Маша, перепуганная криком, заплакала. Подбежал Кирюша, обнял сестрёнку:

— Не плачь, Машка! Бабушка не со зла, она просто...

— Вот именно что "просто"! — не унималась Нина Петровна. — Всё им просто, всё нипочём! А я тут убирайся, стирай, готовь... Никакой благодарности!

Тут уж Дима не выдержал – впервые за долгое время повысил на мать голос:

— Мам, ну сколько можно? Ребёнок же! Подумаешь – чай пролила...

— А-а-а, — протянула свекровь, — ну конечно! Мать теперь во всём виновата! Душу в вас вложила, а вы... Вон, строитесь уже, сбежать от меня хотите! Неблагодарные!

И ушла, хлопнув дверью так, что штукатурка посыпалась.

— Мам, ты там? — встревоженный голос в трубке вернул Ольгу к реальности.

— Да, задумалась просто... Знаешь, мам, может, ты права была тогда, в самом начале. Надо было своим домом сразу жить.

— Эх, доча, — вздохнула мать, — да разве ж в доме дело? Дом – он что? Стены да крыша. А вот что внутри человека – это главное. Я вон тоже с отчимом вашим намучилась, а злобу в сердце не пустила. Потому что поняла: озлишься – детям хуже сделаешь. Они же всё впитывают, как губка...

За окном послышался шум подъезжающей машины. Ольга выглянула – Дима вернулся с работы раньше обычного. И не один – в кузове "Газели" виднелись доски, брус, мешки с цементом.

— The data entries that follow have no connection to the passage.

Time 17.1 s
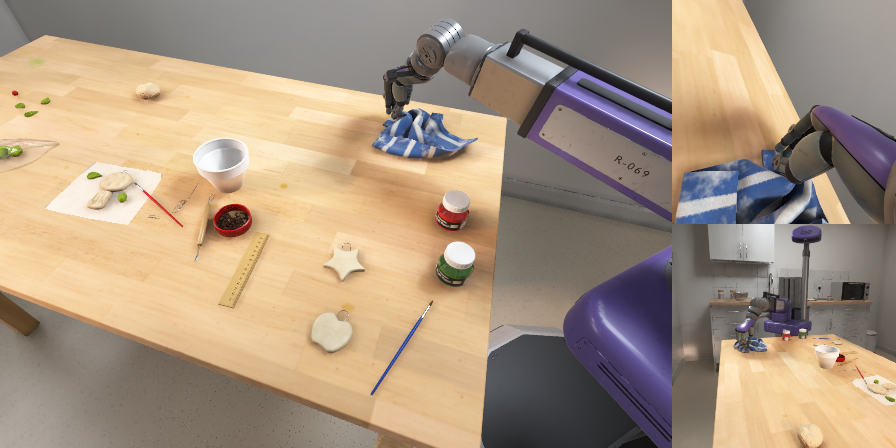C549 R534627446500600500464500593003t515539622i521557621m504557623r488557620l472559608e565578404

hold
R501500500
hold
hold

— Мам, я перезвоню! Тут Дима стройматериалы привёз.

— Давай, дочка. Держись там! И это... приезжайте в выходные, соскучилась я по внучатам.

Ольга выбежала во двор. Дима уже командовал разгрузкой – приехали трое его друзей помочь.

— Представляешь, — радостно сообщил он, целуя жену, — удалось по старым связям достать! И недорого совсем. Месяца за три теперь управимся, не больше!

Сердце забилось быстрее. Неужели правда? Их собственный дом, без косых взглядов и ядовитых упрёков...

Откуда-то из глубины двора появилась свекровь. Встала, подбоченившись:

— Что, не терпится съехать? Довели мать, да?

— Мам, — устало отозвался Дима, — мы же говорили уже. Дети растут, места мало...

— Места им мало! — всплеснула руками Нина Петровна. — А кто вас пригрел, когда жить негде было? Кто последним куском делился?

— Нина Петровна, — не выдержала Ольга, — мы же всегда помогали! И по хозяйству, и материально...

— Знаю я вашу помощь! — свекровь уже входила в раж. — Витеньку попрекаете, мать позорите! А он, может, болеет! Может, ему поддержка нужна, а не осуждение!

Ольга закусила губу. Витька как раз выполз на крыльцо – опухший, небритый, с мутными глазами. Покачался, держась за перила:

— Мам, дай полтинник...

— Опять?! — возмутился Дима. — Вчера же давала!

— Не твоё дело! — отрезала свекровь. — Мой сын, что хочу, то и делаю!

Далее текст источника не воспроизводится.